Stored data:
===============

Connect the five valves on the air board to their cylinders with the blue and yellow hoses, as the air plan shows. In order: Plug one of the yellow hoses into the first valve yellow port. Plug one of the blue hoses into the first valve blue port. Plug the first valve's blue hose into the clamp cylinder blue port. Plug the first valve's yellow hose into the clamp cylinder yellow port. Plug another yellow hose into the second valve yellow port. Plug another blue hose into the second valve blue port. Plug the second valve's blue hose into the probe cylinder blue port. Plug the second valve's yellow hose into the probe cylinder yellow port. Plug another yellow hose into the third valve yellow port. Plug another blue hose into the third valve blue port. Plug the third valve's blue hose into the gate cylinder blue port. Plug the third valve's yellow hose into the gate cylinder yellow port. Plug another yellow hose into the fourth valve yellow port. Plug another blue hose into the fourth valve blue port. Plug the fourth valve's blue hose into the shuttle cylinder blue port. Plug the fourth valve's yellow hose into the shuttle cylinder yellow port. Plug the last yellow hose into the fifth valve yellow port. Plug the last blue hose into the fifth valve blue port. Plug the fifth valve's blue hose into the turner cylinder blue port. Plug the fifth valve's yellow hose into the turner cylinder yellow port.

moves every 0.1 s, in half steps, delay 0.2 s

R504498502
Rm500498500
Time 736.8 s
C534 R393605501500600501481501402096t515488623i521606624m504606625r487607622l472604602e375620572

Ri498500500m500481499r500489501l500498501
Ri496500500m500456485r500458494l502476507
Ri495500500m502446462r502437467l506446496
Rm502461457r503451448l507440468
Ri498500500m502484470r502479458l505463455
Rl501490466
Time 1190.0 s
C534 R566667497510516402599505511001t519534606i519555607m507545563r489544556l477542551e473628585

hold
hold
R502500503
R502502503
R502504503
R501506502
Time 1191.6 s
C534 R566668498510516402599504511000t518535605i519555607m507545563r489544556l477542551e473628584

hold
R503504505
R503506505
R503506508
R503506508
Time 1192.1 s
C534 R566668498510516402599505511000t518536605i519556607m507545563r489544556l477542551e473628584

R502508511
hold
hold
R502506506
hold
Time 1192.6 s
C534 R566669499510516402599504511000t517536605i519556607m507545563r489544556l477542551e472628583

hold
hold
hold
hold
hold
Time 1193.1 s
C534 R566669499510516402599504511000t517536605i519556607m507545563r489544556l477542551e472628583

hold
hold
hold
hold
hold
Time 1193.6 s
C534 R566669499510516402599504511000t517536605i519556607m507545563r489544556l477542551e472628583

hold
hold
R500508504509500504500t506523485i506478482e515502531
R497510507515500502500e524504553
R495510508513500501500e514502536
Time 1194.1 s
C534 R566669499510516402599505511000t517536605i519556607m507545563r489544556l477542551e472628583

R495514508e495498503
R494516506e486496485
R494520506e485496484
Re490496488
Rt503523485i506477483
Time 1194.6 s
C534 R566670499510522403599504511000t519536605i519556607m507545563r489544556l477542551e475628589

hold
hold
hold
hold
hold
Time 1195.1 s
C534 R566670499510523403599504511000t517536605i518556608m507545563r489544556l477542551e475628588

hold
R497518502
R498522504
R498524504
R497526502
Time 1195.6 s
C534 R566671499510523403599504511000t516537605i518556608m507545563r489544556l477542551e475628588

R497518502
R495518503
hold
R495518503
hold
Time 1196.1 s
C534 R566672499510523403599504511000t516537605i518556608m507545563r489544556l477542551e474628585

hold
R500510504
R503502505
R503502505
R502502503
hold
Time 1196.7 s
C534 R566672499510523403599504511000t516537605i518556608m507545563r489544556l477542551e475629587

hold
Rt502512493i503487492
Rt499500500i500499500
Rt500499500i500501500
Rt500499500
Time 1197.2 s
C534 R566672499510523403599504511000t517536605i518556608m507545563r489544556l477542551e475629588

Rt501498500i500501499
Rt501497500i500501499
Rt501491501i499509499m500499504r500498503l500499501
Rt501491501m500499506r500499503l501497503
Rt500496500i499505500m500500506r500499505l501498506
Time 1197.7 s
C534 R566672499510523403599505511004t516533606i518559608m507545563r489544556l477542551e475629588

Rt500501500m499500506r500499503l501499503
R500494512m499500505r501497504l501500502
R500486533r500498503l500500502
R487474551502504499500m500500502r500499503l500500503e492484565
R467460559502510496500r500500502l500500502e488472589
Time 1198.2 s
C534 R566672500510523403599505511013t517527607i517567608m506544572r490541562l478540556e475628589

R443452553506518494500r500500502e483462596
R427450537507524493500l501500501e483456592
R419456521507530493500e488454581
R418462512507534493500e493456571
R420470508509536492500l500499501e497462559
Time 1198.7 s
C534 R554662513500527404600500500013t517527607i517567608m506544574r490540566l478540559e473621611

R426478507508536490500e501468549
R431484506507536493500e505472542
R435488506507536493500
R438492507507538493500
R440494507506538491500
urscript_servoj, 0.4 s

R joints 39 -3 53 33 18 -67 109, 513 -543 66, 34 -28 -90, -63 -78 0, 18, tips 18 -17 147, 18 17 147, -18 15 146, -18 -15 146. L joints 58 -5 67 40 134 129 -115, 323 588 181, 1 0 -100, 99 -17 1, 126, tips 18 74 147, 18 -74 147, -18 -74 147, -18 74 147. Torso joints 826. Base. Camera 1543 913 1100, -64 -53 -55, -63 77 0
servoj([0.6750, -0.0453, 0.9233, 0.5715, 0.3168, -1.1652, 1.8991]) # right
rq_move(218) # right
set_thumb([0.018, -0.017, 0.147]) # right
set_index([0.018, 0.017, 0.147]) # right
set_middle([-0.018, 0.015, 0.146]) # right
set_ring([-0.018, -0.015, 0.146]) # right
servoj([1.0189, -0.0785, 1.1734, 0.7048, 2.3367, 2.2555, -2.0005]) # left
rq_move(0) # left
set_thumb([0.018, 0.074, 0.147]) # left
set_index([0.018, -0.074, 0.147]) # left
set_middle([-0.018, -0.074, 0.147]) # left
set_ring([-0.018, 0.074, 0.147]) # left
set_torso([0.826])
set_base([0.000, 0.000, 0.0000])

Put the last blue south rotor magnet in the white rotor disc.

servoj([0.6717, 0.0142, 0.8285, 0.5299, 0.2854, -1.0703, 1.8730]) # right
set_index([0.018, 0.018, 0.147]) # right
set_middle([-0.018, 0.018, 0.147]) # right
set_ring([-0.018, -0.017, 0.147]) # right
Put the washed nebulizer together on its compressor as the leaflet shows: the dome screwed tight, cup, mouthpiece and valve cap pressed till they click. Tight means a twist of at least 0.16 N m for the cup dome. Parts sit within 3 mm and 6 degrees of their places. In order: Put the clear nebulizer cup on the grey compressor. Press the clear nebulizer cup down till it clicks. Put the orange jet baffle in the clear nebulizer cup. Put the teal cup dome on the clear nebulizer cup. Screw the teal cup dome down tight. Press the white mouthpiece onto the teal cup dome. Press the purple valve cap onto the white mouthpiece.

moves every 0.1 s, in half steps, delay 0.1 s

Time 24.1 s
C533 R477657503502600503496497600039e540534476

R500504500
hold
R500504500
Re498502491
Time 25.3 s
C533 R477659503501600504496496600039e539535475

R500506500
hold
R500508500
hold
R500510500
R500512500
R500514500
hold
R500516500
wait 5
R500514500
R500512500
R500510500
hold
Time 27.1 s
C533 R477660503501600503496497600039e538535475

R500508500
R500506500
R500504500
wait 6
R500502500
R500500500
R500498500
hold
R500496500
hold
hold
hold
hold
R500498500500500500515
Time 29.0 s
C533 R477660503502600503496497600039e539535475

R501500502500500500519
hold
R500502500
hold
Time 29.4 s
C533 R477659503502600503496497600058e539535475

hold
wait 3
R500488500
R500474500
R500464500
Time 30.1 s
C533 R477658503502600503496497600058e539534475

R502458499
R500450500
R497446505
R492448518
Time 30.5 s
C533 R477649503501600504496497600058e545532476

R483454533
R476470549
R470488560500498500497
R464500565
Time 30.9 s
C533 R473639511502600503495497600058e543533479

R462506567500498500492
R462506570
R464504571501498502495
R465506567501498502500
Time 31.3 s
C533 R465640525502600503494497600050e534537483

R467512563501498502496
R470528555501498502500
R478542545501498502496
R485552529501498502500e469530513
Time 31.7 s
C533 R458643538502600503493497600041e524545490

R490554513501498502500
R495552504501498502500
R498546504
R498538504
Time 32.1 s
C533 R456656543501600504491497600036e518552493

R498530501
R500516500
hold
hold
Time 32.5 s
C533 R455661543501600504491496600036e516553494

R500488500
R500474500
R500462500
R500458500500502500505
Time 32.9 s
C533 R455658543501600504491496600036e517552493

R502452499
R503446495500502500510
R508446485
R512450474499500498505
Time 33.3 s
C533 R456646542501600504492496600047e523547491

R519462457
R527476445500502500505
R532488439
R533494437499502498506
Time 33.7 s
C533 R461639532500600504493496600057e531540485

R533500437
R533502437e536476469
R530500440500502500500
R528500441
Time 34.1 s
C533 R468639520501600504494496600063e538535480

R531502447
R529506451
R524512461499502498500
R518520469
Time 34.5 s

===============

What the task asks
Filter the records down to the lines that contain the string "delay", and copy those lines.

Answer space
moves every 0.1 s, in half steps, delay 0.2 s
moves every 0.1 s, in half steps, delay 0.1 s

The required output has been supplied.